Russian politicians and commentators make daily efforts to fit together disparate facts and create a plausible story. What is this story? One is about a unique civilisation that rejects alien Western ideas of the rule of law. There is also  the gripping story of a ‘Great Game’ where empires’ fight to rule the world. In this narrative, anti-heroes are those who, inspired by the US, change regimes around the world, while the good guys are those led by Russia, the world’s dissident; they fight for a just world order.
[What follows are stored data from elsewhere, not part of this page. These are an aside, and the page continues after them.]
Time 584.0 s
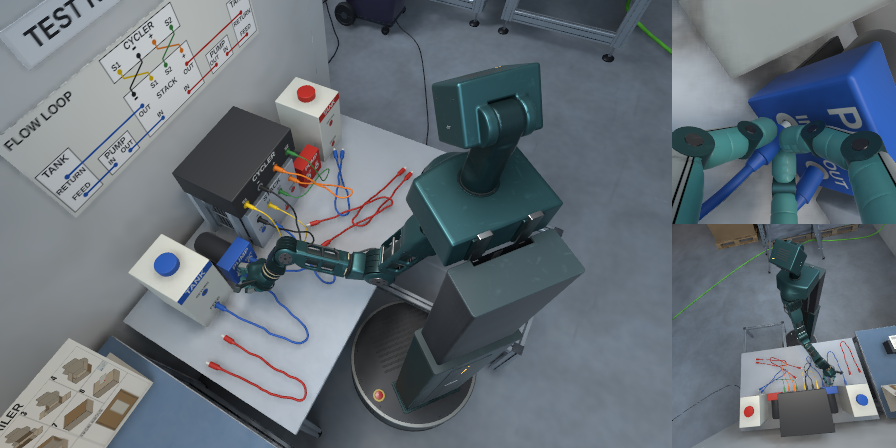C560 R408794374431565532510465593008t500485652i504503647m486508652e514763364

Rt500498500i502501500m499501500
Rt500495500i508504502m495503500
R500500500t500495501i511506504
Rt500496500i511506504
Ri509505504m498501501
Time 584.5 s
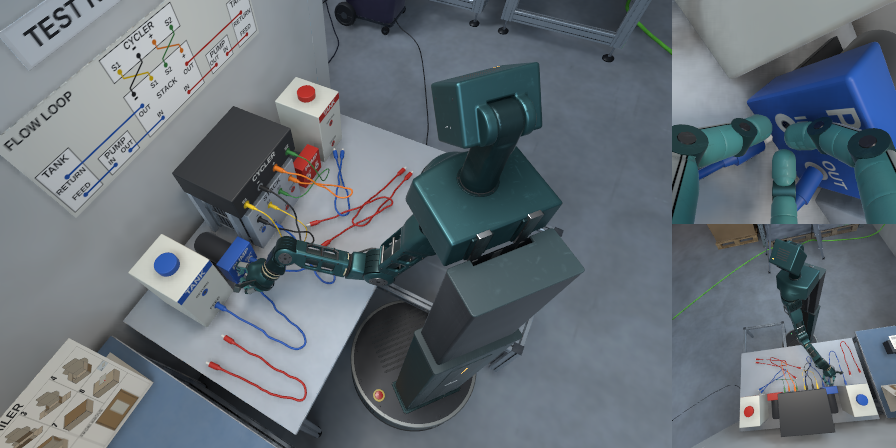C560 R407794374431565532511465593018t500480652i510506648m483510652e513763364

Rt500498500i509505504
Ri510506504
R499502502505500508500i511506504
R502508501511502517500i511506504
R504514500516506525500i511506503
These scripts are nothing new. Everyone dreams of a special path, while today’s geopolitical saga the Russian government tells its citizens is akin to a Kipling novel from the 19th century (Kipling popularised the term ‘The Great Game’ to refer to the superpower rivalries of his own time.) Of course, there is nothing wrong with the mere idea of having one’s own story. The human mind does not absorb facts in isolation; facts are memorised in relation to wider narratives that allow for meaning and interpretation. But also distortion, and this is how a myth is born – a story that offers an beautifully integrated picture of the world, with heroes and villains, a beginning and an ending, conflict, culmination and resolution.

National stories

Communities also have their stories: stories of the birth of the people, and the vicissitudes of their relationships with the gods. Nation-states, which still remain the key actors in international relations, would not be possible without national romantic myths. Countries in Asia, Africa and Latin America would not be independent without their stories of fighting cruel and greedy colonisers. There would be no post-war economic boom in Europe without the story of national revival. Many Soviet achievements would not have been possible without a sincere belief in the story of building the most just state on earth. However, true belief is voluntary, while Soviet history is marred by violence.
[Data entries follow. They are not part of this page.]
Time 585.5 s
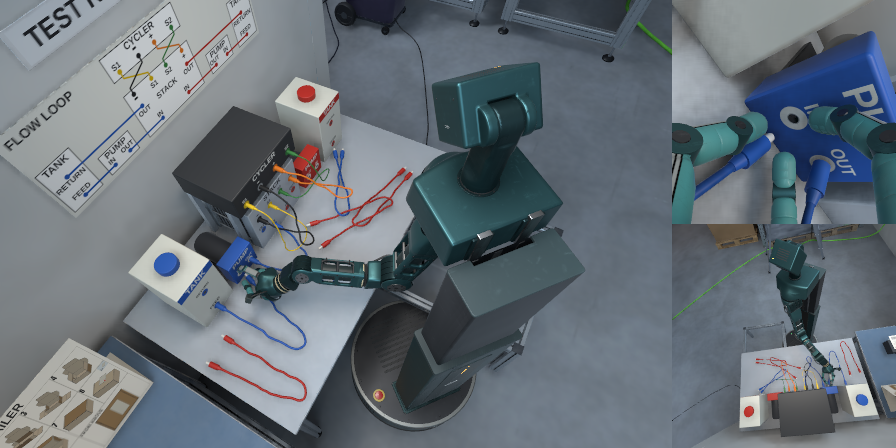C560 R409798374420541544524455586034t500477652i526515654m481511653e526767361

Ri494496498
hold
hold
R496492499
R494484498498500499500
A national awakening can be a beautiful thing, and is always remembered by history. However, it sometimes transforms into its opposite. A convincing epic of the heroic path of the German people, deceived by their enemies and betrayed by their leaders, led an entire educated and advanced society astray. At some point, this narrative was shared by the majority of Germans, and it ruined their society and their state.
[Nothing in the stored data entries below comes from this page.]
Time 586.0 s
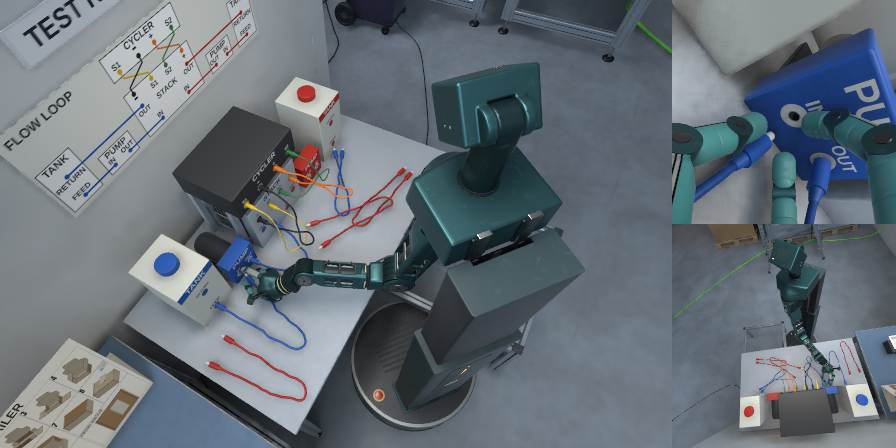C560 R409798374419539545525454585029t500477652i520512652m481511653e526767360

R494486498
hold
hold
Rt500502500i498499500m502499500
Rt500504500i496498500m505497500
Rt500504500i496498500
The economist Robert Schiller believes that stories drive people even at a local level – in markets, for example. The instilled idea of home ownership as a symbol of well-being and high social status made Americans take out mortgages they could not afford. According to Schiller, self-reliance was replaced by deep disappointment when it turned out that this was not the American dream come true, but only a real estate bubble. He expresses this point most clearly in his 2009 book Animal Spirits: How Human Psychology Drives the Economy, and Why It Matters for Global Capitalism. People felt deceived and betrayed, Schiller pointed out, and these sentiments still affect American politics.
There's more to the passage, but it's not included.